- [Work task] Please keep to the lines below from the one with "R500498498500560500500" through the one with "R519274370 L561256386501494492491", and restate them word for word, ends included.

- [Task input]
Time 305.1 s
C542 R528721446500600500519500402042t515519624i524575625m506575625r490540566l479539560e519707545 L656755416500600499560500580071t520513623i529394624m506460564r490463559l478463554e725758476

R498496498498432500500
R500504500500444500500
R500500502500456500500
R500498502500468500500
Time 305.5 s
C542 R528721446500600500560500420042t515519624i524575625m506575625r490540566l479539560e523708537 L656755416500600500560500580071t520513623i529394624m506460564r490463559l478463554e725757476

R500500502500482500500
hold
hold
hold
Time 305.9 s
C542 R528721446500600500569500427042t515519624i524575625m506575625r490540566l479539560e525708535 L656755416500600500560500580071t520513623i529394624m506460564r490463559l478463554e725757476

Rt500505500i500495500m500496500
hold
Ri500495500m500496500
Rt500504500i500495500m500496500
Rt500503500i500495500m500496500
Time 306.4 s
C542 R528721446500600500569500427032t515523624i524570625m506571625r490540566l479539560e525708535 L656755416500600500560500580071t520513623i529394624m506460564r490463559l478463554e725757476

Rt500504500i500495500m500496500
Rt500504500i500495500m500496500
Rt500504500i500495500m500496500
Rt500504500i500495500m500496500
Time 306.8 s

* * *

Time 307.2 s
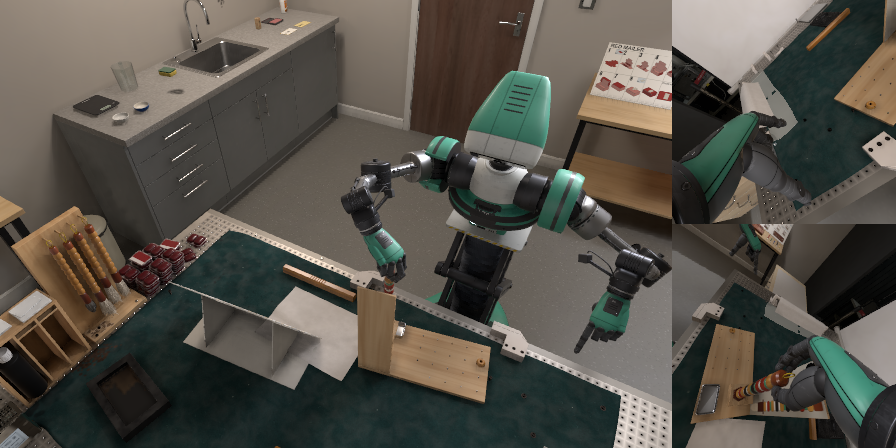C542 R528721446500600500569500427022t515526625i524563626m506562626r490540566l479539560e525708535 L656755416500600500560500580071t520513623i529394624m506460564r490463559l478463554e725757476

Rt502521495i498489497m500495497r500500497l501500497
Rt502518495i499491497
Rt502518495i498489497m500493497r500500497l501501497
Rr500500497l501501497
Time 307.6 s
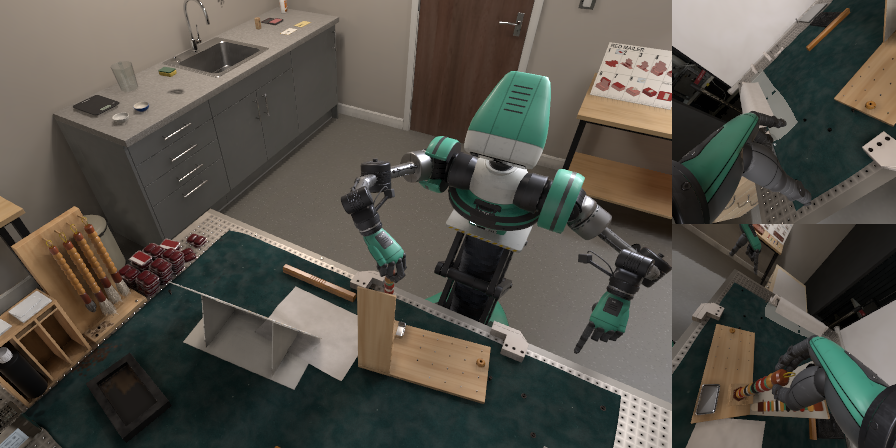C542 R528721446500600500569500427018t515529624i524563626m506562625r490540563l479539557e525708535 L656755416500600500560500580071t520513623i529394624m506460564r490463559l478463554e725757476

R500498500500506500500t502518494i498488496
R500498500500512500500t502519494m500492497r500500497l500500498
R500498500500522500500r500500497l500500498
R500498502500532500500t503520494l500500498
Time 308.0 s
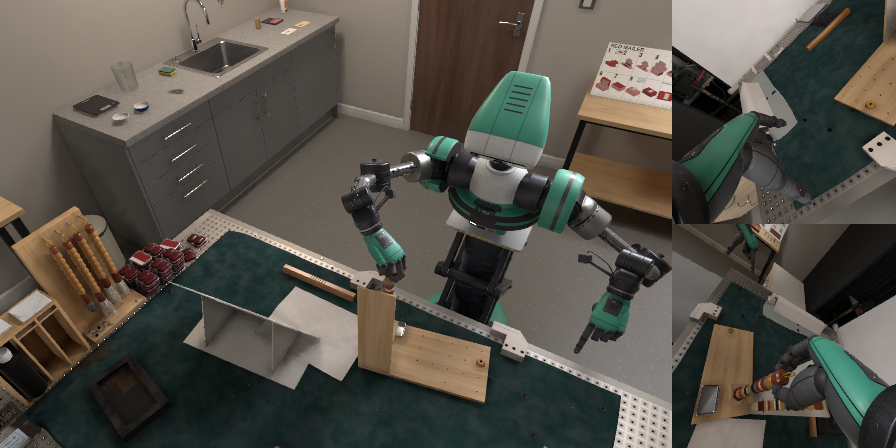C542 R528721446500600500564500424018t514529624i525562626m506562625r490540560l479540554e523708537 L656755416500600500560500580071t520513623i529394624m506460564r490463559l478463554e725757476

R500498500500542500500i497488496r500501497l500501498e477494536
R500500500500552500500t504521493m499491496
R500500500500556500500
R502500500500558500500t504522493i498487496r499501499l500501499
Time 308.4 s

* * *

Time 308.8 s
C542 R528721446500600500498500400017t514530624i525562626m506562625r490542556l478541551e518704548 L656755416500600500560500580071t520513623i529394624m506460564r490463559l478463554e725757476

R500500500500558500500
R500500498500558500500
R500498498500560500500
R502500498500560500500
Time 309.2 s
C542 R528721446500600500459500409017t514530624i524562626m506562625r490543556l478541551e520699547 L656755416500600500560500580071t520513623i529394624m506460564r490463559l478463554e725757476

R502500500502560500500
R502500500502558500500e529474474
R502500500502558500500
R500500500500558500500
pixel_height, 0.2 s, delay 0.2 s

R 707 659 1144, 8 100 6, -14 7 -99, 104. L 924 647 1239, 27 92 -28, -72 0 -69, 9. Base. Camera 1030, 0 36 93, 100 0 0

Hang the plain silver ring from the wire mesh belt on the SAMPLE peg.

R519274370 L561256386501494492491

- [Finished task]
R500498498500560500500
R502500498500560500500
Time 309.2 s
C542 R528721446500600500459500409017t514530624i524562626m506562625r490543556l478541551e520699547 L656755416500600500560500580071t520513623i529394624m506460564r490463559l478463554e725757476

R502500500502560500500
R502500500502558500500e529474474
R502500500502558500500
R500500500500558500500
pixel_height, 0.2 s, delay 0.2 s

R 707 659 1144, 8 100 6, -14 7 -99, 104. L 924 647 1239, 27 92 -28, -72 0 -69, 9. Base. Camera 1030, 0 36 93, 100 0 0

Hang the plain silver ring from the wire mesh belt on the SAMPLE peg.

R519274370 L561256386501494492491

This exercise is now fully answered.